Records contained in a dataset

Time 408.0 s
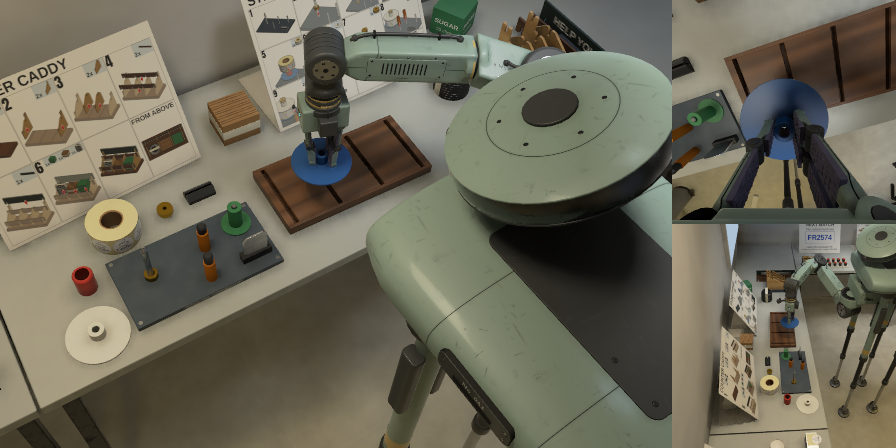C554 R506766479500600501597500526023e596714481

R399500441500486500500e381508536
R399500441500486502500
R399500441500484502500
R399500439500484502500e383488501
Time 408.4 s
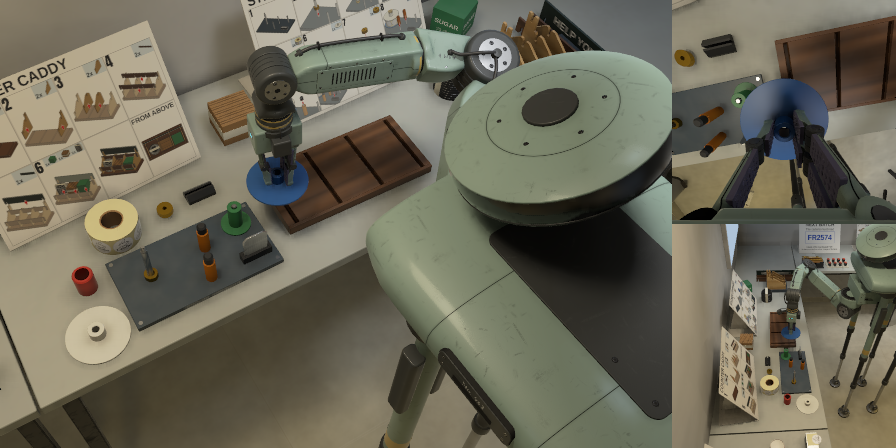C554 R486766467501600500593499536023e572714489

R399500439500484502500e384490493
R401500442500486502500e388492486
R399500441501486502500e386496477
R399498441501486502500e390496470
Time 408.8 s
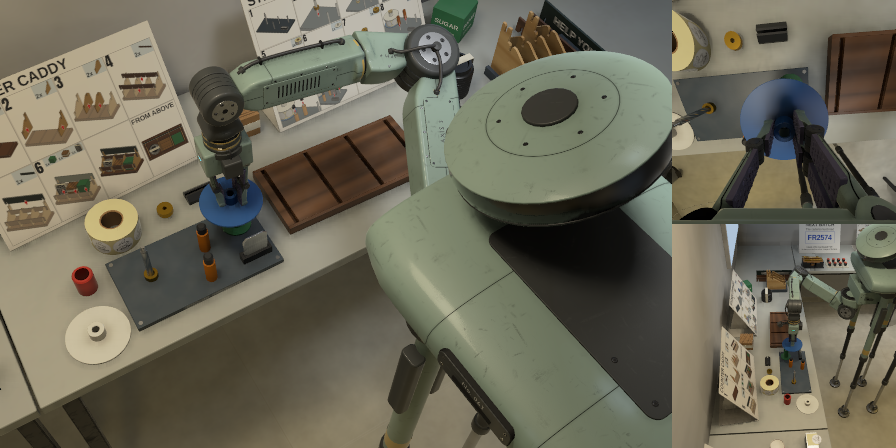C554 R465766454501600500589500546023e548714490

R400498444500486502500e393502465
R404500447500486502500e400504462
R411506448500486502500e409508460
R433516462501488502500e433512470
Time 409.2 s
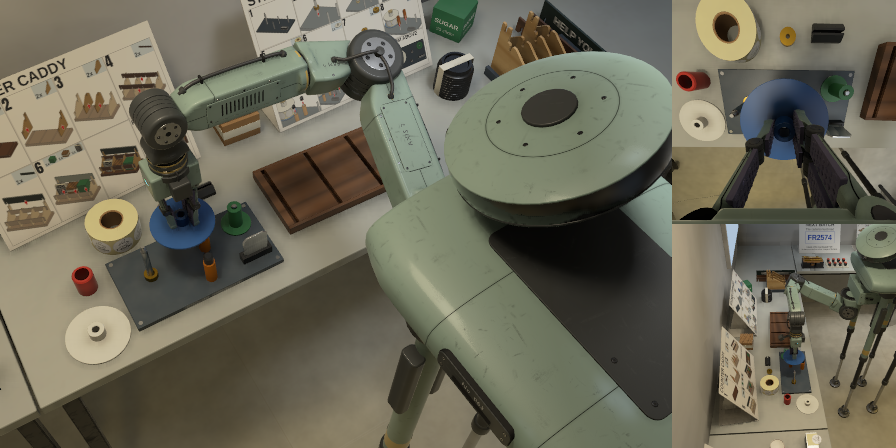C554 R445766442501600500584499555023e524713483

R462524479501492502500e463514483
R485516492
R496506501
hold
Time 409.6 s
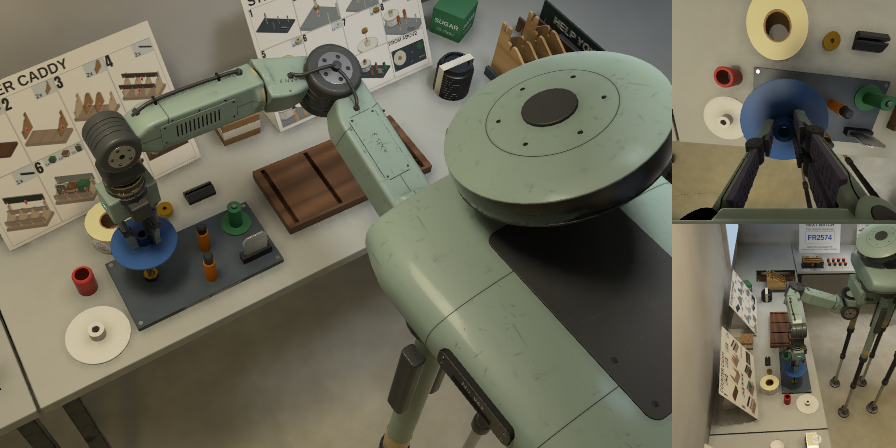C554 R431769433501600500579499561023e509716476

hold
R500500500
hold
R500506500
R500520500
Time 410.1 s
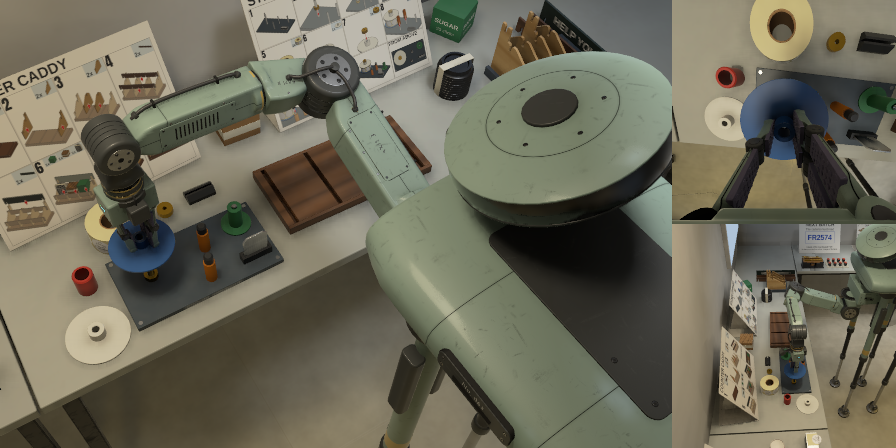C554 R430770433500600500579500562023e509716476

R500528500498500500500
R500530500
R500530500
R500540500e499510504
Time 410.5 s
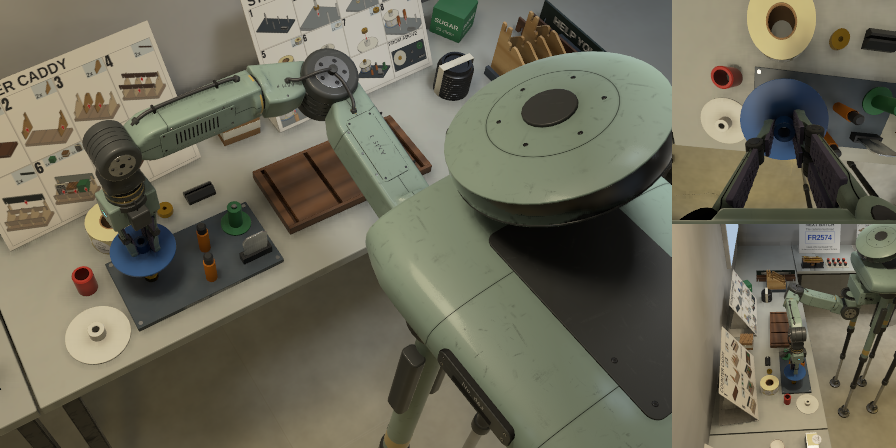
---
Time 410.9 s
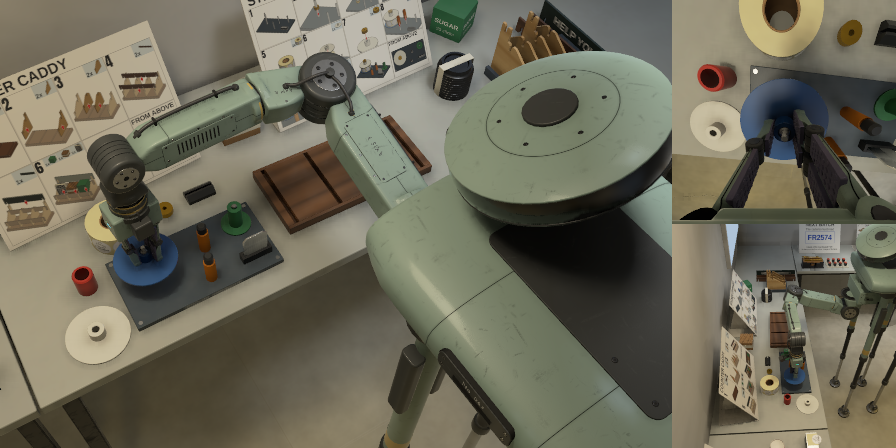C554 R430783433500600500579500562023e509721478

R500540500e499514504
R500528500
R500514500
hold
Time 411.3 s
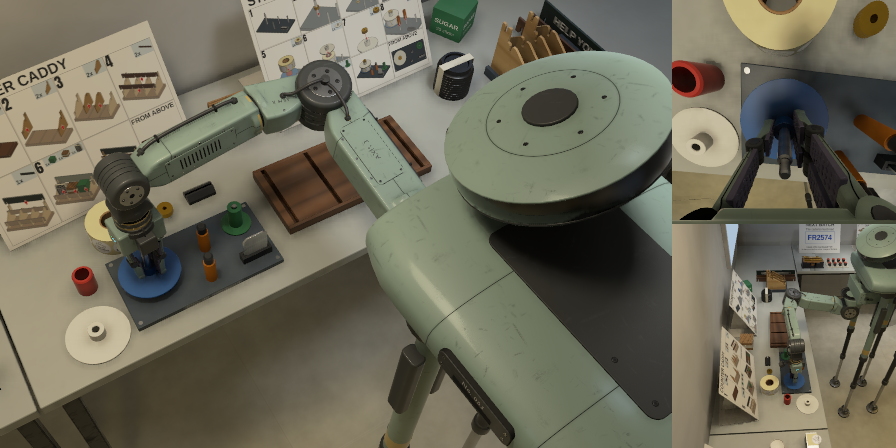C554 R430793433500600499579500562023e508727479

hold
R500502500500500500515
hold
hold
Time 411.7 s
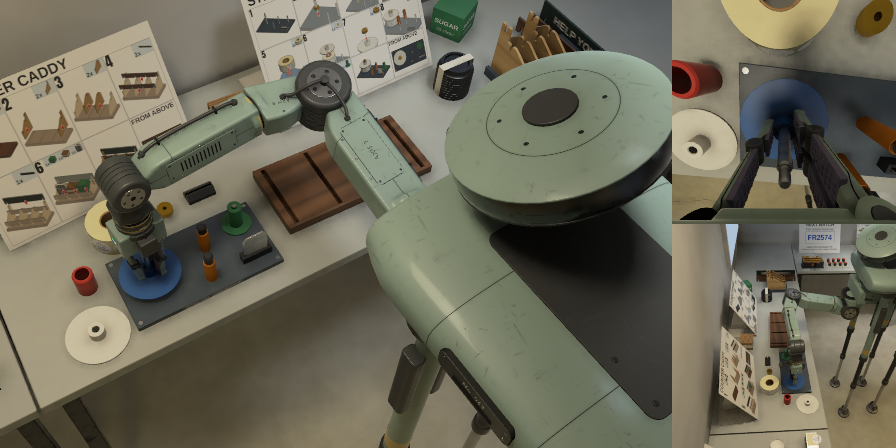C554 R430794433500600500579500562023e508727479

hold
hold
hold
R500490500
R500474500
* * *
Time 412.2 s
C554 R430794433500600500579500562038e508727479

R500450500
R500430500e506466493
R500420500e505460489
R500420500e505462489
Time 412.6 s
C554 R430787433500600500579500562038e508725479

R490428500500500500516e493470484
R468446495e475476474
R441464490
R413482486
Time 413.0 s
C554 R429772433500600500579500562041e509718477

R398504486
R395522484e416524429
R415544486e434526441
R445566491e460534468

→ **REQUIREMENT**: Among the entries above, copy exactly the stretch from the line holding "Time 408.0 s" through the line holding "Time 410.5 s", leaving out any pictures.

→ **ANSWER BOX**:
Time 408.0 s
C554 R506766479500600501597500526023e596714481

R399500441500486500500e381508536
R399500441500486502500
R399500441500484502500
R399500439500484502500e383488501
Time 408.4 s
C554 R486766467501600500593499536023e572714489

R399500439500484502500e384490493
R401500442500486502500e388492486
R399500441501486502500e386496477
R399498441501486502500e390496470
Time 408.8 s
C554 R465766454501600500589500546023e548714490

R400498444500486502500e393502465
R404500447500486502500e400504462
R411506448500486502500e409508460
R433516462501488502500e433512470
Time 409.2 s
C554 R445766442501600500584499555023e524713483

R462524479501492502500e463514483
R485516492
R496506501
hold
Time 409.6 s
C554 R431769433501600500579499561023e509716476

hold
R500500500
hold
R500506500
R500520500
Time 410.1 s
C554 R430770433500600500579500562023e509716476

R500528500498500500500
R500530500
R500530500
R500540500e499510504
Time 410.5 s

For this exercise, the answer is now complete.